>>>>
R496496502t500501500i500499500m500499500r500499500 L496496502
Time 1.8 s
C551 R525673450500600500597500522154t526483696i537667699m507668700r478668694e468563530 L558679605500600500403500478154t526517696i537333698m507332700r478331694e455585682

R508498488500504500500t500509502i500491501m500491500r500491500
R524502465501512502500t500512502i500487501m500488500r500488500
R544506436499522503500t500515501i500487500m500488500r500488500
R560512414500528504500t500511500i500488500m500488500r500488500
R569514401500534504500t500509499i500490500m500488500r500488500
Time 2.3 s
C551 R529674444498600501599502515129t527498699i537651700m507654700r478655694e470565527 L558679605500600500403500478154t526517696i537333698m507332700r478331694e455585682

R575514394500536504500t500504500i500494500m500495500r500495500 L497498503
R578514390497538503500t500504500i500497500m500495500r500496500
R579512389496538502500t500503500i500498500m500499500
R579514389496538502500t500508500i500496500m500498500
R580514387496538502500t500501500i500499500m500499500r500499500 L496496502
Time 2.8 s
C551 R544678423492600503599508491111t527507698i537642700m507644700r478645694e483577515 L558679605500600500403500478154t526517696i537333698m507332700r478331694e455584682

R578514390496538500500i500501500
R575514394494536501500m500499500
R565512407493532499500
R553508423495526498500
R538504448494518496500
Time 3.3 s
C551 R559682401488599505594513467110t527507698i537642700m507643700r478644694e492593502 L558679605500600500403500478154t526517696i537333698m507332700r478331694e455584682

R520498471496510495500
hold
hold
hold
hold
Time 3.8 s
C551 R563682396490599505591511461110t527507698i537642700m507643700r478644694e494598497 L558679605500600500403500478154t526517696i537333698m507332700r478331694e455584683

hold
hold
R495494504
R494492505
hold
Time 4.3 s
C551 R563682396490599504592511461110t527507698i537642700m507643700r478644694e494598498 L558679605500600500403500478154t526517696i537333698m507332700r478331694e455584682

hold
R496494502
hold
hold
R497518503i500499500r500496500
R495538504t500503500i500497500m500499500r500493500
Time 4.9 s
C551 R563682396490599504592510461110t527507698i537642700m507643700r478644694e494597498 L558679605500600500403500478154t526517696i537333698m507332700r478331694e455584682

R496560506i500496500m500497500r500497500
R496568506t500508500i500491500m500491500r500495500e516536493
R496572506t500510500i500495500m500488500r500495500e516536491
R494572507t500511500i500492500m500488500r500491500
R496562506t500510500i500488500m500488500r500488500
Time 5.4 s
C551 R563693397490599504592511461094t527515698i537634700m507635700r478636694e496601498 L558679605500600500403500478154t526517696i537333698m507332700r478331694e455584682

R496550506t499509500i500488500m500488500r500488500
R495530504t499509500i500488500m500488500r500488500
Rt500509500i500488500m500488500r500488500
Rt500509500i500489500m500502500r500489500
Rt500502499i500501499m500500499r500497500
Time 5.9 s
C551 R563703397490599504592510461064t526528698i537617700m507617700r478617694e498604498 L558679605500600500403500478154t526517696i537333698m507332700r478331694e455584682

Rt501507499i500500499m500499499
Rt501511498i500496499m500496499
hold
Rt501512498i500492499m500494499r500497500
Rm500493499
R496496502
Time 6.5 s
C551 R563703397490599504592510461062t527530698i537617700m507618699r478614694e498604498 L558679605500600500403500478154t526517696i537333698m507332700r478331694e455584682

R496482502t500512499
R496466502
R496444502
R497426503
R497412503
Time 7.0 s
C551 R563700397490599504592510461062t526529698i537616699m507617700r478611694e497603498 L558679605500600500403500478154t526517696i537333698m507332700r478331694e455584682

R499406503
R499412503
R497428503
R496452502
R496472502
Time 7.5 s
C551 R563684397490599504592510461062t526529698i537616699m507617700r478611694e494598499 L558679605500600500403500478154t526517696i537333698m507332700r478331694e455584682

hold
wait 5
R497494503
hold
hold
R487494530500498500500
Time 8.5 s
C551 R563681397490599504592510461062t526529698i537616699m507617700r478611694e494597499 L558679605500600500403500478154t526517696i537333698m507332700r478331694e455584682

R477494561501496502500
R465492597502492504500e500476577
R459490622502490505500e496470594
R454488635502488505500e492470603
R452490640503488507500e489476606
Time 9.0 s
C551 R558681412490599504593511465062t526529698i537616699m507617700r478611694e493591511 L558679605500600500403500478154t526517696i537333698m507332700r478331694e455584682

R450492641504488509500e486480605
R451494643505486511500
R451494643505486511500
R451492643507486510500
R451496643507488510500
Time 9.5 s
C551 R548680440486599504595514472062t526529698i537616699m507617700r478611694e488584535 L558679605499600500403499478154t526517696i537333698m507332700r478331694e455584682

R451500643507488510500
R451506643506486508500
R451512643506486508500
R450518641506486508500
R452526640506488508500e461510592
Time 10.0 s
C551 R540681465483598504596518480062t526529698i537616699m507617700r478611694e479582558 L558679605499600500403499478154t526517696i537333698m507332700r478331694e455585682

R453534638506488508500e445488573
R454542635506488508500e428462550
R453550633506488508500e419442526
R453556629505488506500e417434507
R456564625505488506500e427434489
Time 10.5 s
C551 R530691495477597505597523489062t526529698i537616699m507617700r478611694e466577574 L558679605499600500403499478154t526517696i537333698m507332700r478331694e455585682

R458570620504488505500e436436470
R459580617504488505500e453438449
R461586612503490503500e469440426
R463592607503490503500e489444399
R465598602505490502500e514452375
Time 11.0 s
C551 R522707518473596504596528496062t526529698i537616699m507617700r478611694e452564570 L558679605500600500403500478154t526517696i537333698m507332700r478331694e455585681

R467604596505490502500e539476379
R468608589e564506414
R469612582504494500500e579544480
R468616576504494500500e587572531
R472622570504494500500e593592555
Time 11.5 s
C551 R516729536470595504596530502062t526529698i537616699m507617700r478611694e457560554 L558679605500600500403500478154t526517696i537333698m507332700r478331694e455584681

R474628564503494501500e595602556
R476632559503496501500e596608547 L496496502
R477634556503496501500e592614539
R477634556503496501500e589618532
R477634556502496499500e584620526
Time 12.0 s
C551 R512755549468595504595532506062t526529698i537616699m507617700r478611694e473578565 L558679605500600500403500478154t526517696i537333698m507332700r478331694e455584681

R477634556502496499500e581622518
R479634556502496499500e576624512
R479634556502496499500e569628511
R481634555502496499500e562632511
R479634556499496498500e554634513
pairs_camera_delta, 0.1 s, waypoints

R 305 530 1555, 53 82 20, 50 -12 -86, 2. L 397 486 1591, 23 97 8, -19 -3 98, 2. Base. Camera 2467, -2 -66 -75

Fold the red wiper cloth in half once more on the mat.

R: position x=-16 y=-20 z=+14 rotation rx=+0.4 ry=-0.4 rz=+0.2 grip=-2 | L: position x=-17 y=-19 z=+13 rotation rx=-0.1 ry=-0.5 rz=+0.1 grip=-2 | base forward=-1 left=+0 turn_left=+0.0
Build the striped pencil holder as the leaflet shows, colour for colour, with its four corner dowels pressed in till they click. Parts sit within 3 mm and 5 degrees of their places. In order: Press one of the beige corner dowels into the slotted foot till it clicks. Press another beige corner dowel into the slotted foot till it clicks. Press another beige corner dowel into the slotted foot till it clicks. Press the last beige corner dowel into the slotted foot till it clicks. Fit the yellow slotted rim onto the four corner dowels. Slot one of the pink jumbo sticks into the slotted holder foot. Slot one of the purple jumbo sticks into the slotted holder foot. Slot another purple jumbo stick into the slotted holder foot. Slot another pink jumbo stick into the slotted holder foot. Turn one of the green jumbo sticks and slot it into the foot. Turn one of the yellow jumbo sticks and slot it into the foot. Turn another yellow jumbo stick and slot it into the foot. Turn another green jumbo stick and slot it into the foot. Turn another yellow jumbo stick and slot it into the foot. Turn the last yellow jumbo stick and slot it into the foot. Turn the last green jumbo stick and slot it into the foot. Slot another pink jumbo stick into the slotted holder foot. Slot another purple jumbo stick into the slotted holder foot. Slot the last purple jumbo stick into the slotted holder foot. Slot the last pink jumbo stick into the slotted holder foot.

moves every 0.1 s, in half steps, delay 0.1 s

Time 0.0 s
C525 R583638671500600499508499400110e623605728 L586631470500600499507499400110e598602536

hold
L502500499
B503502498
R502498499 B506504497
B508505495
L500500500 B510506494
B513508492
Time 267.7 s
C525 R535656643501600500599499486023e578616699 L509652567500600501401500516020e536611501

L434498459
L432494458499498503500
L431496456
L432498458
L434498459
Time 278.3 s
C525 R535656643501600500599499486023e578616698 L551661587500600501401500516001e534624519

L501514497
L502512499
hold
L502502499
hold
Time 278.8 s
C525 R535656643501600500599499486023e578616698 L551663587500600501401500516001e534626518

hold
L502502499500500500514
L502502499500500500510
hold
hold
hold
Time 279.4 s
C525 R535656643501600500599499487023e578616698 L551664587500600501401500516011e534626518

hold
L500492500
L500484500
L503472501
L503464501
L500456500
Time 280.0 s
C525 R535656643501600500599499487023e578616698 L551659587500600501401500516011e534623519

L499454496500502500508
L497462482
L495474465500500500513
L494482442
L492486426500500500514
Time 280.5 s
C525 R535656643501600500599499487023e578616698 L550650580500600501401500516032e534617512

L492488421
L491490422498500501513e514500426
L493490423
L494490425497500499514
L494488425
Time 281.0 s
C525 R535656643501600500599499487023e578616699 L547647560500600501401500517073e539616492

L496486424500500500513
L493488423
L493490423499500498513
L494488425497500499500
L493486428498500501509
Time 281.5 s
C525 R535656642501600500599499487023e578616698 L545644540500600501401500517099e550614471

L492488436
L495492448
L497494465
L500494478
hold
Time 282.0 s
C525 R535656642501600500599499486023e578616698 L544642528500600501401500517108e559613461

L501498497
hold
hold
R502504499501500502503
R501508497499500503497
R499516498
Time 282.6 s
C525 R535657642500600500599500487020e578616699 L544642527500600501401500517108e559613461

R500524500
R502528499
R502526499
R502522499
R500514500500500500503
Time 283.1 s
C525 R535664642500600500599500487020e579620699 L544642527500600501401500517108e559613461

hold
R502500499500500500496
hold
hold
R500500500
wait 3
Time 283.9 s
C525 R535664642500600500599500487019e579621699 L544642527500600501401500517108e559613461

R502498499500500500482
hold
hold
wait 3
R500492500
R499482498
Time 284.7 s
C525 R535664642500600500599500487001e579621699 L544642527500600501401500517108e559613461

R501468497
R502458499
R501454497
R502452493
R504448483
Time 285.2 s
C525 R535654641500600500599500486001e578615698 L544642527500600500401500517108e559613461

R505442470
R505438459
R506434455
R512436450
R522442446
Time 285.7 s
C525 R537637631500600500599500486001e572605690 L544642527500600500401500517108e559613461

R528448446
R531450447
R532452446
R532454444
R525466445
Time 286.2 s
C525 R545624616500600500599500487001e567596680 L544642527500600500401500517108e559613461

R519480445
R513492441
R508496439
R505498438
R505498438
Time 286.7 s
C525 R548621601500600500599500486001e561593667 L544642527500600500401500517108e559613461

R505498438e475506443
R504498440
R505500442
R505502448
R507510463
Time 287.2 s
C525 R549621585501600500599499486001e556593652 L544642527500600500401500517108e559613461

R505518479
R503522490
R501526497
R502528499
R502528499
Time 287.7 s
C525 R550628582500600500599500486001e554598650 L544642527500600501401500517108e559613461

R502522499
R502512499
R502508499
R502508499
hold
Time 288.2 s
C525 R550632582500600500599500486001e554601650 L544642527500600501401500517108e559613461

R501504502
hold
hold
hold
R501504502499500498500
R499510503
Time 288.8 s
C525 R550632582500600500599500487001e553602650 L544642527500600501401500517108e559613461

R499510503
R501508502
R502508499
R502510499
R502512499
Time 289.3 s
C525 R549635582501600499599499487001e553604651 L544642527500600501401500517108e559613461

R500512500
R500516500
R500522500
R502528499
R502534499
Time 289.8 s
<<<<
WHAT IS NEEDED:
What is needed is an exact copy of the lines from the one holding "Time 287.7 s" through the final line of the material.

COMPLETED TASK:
Time 287.7 s
C525 R550628582500600500599500486001e554598650 L544642527500600501401500517108e559613461

R502522499
R502512499
R502508499
R502508499
hold
Time 288.2 s
C525 R550632582500600500599500486001e554601650 L544642527500600501401500517108e559613461

R501504502
hold
hold
hold
R501504502499500498500
R499510503
Time 288.8 s
C525 R550632582500600500599500487001e553602650 L544642527500600501401500517108e559613461

R499510503
R501508502
R502508499
R502510499
R502512499
Time 289.3 s
C525 R549635582501600499599499487001e553604651 L544642527500600501401500517108e559613461

R500512500
R500516500
R500522500
R502528499
R502534499
Time 289.8 s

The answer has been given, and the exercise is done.